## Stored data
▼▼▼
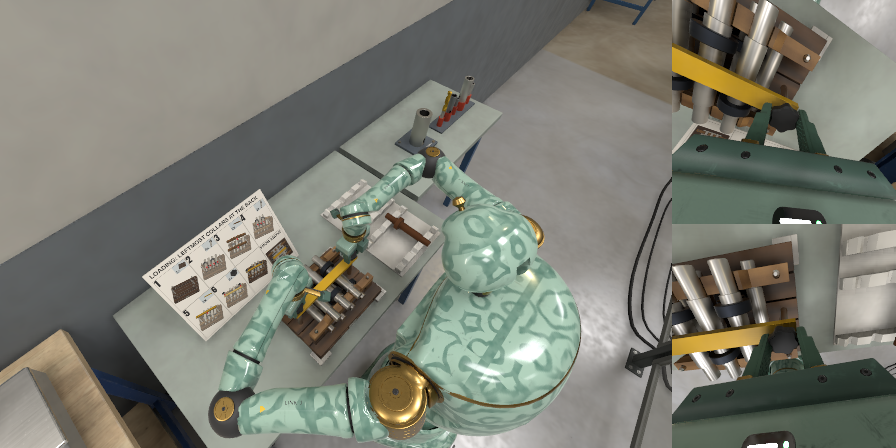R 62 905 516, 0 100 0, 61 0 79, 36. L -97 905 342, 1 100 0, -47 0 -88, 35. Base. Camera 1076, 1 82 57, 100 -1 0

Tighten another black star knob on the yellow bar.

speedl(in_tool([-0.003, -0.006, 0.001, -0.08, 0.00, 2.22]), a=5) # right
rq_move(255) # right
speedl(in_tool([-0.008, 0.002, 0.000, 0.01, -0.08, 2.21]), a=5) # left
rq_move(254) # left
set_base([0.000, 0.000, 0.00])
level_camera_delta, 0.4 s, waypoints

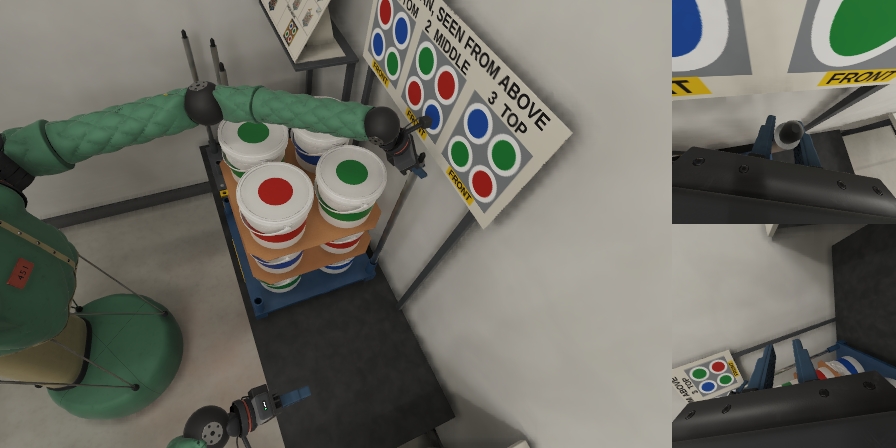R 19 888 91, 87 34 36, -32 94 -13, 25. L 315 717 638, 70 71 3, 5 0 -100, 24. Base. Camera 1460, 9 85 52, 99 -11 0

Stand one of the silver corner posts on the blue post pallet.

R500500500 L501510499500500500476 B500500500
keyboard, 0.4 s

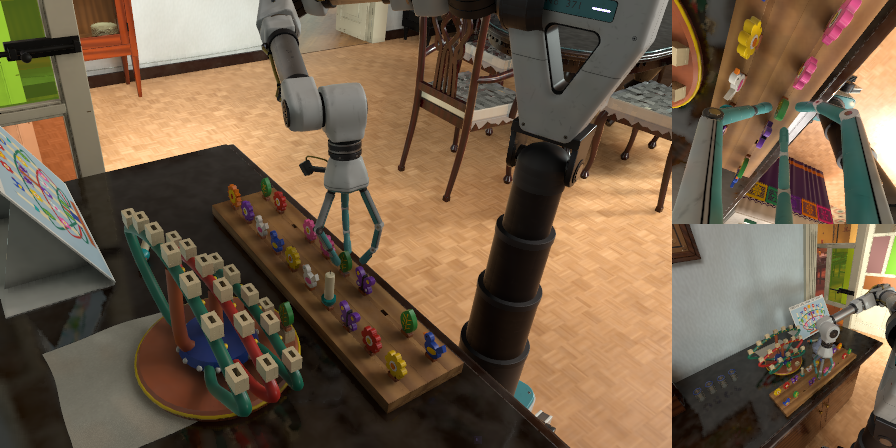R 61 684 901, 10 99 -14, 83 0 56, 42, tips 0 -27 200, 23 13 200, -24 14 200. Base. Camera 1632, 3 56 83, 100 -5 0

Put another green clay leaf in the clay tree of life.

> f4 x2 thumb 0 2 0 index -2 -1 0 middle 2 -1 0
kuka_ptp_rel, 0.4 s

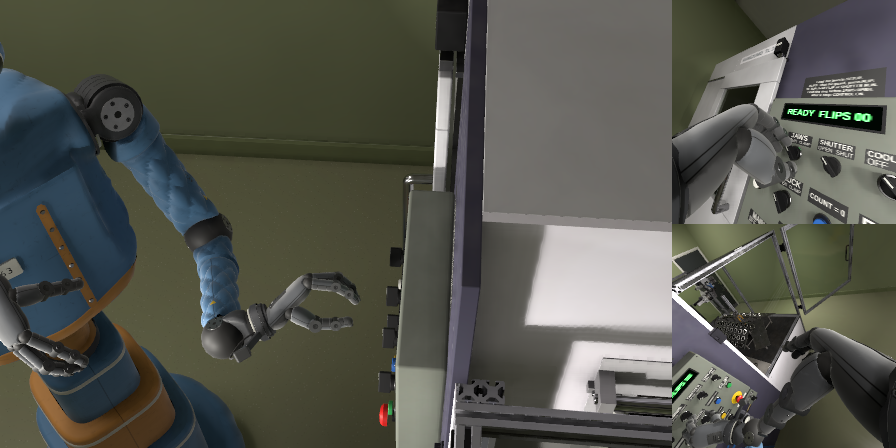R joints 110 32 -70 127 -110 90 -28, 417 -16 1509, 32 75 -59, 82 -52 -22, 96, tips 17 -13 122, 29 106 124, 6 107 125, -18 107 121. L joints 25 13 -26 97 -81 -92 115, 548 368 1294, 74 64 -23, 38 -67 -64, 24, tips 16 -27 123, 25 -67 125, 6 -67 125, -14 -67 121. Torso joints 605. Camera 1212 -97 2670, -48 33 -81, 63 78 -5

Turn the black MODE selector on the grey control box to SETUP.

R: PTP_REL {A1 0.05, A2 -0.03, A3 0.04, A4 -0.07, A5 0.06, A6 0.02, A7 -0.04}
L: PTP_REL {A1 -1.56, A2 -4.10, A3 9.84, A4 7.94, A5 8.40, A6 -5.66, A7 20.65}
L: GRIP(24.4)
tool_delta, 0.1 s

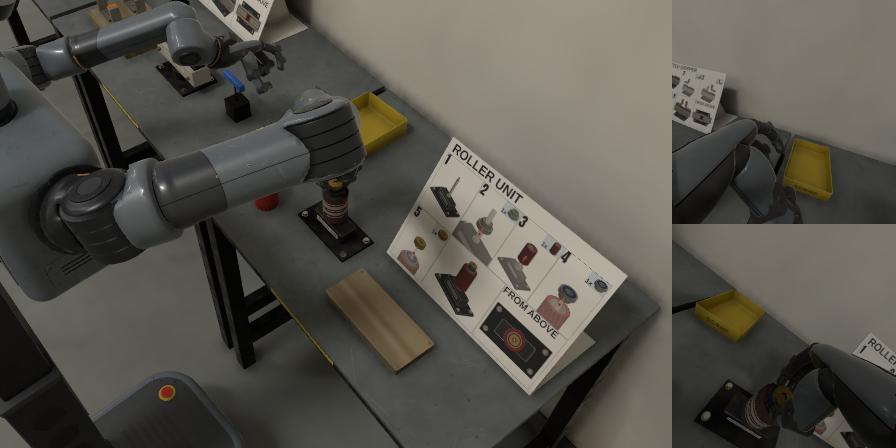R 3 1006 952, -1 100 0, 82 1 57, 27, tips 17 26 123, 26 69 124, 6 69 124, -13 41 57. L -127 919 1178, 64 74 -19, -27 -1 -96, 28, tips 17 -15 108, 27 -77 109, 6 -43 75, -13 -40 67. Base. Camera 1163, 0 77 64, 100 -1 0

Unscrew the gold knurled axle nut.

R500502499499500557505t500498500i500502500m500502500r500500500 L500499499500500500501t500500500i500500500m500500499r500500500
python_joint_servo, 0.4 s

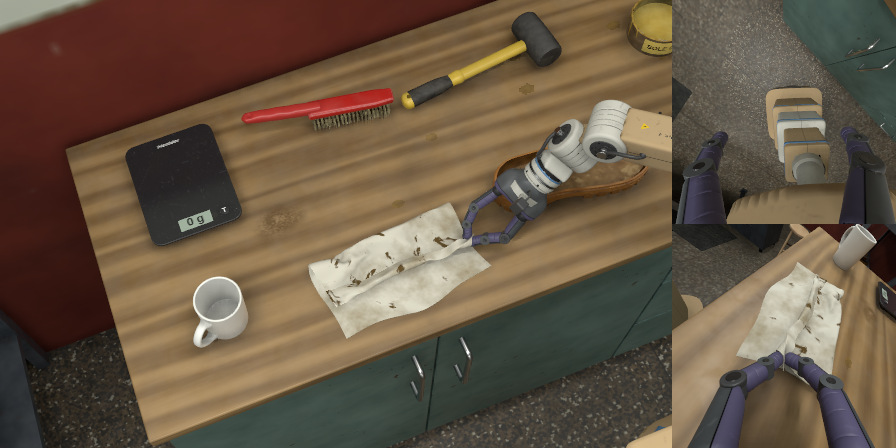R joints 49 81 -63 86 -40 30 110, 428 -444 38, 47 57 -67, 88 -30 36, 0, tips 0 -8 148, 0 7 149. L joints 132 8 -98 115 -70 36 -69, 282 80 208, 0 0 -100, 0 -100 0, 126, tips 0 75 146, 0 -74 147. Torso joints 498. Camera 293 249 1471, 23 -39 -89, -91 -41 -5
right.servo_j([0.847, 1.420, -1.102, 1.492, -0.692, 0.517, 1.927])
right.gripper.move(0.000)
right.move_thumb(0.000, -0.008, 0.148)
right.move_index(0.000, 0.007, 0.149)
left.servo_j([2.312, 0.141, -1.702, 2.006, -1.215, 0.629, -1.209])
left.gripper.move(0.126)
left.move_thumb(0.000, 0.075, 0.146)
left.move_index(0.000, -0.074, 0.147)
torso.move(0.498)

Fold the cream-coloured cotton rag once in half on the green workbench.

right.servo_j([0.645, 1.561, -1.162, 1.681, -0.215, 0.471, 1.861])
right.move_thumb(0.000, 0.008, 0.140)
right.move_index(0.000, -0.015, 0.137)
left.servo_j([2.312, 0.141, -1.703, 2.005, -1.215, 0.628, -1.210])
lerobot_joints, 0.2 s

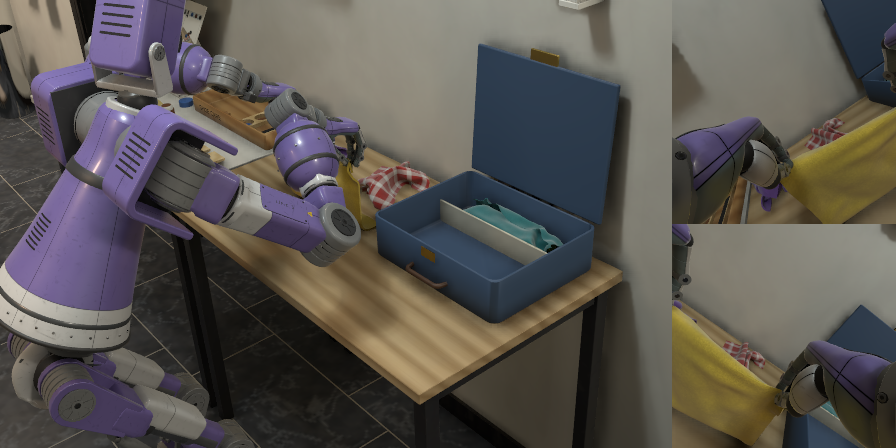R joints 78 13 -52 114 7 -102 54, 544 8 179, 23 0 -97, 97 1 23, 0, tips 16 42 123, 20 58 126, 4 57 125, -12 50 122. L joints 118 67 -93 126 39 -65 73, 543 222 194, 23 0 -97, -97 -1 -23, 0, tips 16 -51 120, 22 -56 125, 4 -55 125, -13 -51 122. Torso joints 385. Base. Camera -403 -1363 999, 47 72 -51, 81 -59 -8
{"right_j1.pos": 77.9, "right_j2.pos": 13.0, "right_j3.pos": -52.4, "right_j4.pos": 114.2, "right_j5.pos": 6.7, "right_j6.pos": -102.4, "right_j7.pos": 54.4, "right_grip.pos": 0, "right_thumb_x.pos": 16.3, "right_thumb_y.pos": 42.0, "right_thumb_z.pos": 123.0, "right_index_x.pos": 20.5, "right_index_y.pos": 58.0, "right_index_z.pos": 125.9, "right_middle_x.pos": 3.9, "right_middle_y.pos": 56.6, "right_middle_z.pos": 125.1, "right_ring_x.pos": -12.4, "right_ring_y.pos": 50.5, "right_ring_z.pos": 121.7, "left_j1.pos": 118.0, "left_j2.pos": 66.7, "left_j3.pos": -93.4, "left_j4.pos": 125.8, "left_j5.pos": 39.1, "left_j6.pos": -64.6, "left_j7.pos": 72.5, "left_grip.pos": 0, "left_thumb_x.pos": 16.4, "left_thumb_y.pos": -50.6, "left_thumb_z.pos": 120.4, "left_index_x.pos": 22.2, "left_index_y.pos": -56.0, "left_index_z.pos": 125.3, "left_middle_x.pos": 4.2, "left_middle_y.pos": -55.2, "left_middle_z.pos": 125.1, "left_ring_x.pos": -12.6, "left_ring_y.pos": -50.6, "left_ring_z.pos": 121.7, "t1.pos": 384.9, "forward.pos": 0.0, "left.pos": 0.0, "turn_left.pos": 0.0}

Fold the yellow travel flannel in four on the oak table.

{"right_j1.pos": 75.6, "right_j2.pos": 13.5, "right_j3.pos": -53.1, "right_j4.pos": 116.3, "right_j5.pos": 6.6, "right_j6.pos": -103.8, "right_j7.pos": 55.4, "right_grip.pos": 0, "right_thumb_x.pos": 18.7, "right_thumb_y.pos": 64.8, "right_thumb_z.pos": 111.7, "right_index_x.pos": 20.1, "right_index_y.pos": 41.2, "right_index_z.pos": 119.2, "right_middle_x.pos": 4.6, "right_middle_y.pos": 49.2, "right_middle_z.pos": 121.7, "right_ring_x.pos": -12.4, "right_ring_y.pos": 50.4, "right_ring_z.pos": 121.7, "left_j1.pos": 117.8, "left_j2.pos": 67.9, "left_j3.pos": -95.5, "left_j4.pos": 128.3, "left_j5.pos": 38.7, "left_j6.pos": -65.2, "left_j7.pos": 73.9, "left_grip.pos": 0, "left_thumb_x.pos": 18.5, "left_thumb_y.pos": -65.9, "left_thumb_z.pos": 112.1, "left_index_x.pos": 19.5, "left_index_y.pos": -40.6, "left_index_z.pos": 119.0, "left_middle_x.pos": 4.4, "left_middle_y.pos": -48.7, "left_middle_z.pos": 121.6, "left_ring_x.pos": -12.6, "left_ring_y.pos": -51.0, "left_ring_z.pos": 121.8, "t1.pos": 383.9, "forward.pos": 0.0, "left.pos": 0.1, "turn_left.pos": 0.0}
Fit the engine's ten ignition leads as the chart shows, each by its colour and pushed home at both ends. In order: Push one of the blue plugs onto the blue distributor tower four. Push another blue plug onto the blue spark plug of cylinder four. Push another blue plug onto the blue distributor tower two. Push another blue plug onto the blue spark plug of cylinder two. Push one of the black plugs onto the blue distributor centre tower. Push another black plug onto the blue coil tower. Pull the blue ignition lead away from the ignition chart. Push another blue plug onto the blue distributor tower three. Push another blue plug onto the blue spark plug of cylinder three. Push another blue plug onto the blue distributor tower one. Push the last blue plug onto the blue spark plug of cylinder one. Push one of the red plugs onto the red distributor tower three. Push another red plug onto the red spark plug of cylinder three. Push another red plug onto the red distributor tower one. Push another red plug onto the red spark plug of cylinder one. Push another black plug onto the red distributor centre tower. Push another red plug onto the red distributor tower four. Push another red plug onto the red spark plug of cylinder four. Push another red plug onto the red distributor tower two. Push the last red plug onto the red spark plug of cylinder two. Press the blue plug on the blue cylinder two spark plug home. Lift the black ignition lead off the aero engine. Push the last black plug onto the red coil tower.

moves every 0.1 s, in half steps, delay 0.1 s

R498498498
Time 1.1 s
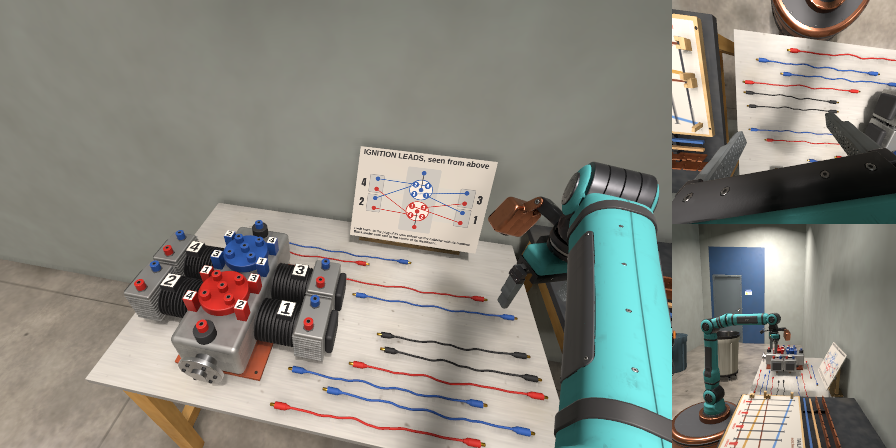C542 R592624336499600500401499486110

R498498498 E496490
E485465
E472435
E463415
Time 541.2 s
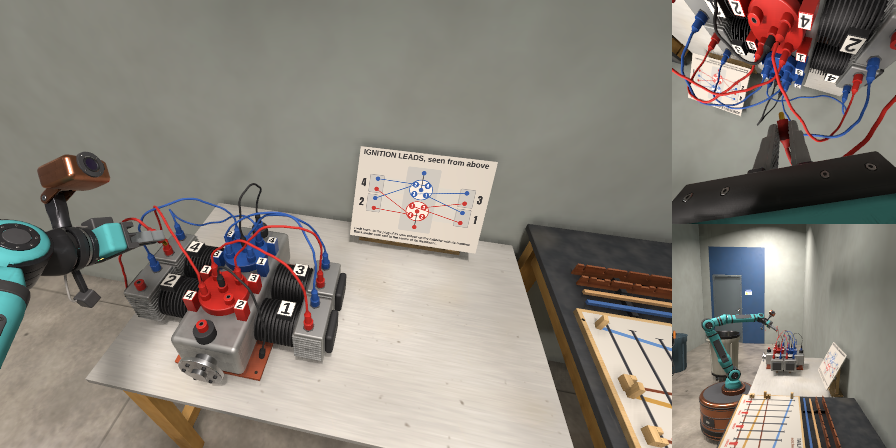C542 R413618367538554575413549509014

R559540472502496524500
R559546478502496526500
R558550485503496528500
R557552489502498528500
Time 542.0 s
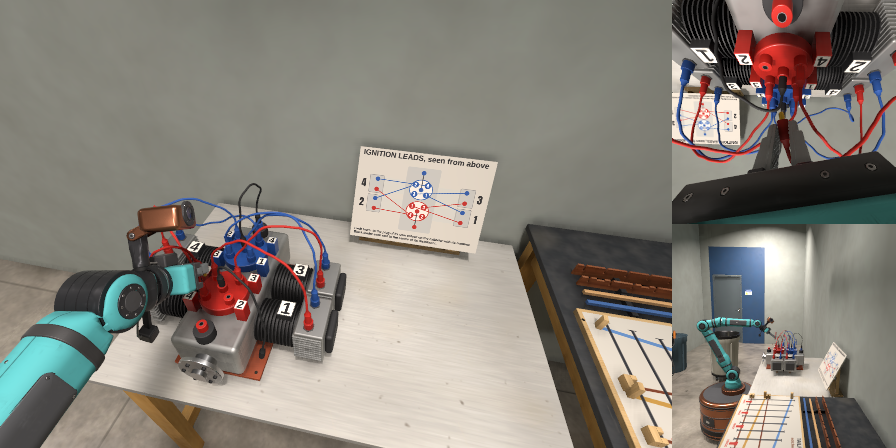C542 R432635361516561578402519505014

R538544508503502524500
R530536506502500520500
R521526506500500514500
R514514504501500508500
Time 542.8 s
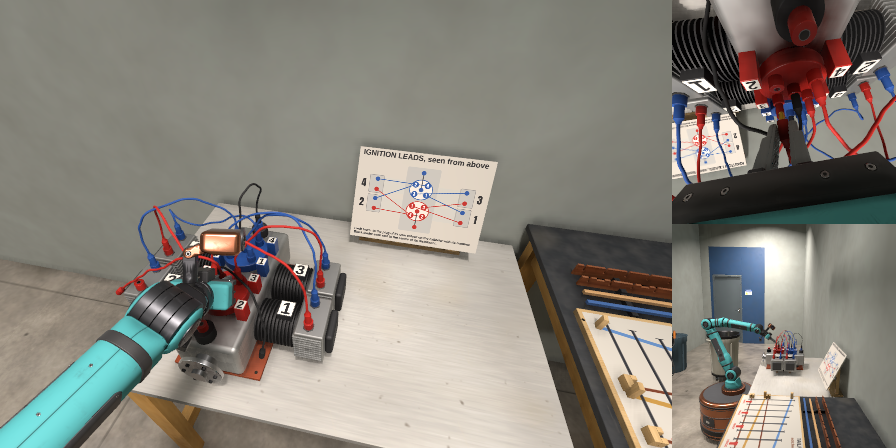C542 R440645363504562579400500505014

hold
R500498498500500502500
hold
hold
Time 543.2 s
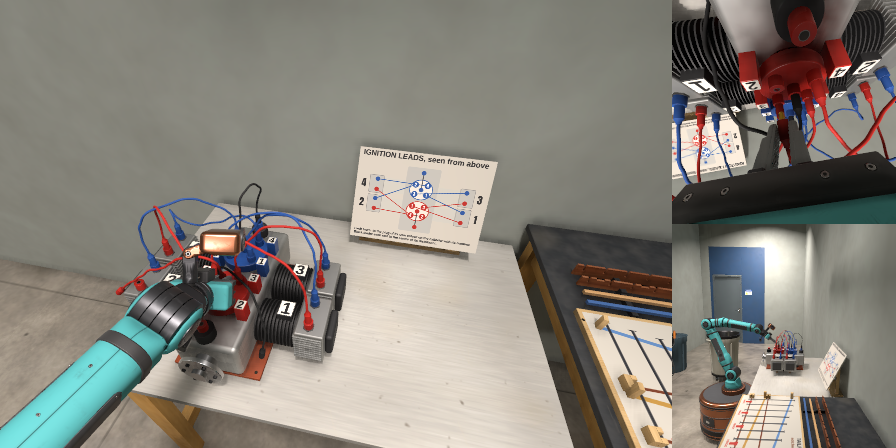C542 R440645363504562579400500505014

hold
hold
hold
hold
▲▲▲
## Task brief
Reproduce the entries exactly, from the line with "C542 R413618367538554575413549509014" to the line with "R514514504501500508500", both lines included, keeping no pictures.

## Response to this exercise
C542 R413618367538554575413549509014

R559540472502496524500
R559546478502496526500
R558550485503496528500
R557552489502498528500
Time 542.0 s
C542 R432635361516561578402519505014

R538544508503502524500
R530536506502500520500
R521526506500500514500
R514514504501500508500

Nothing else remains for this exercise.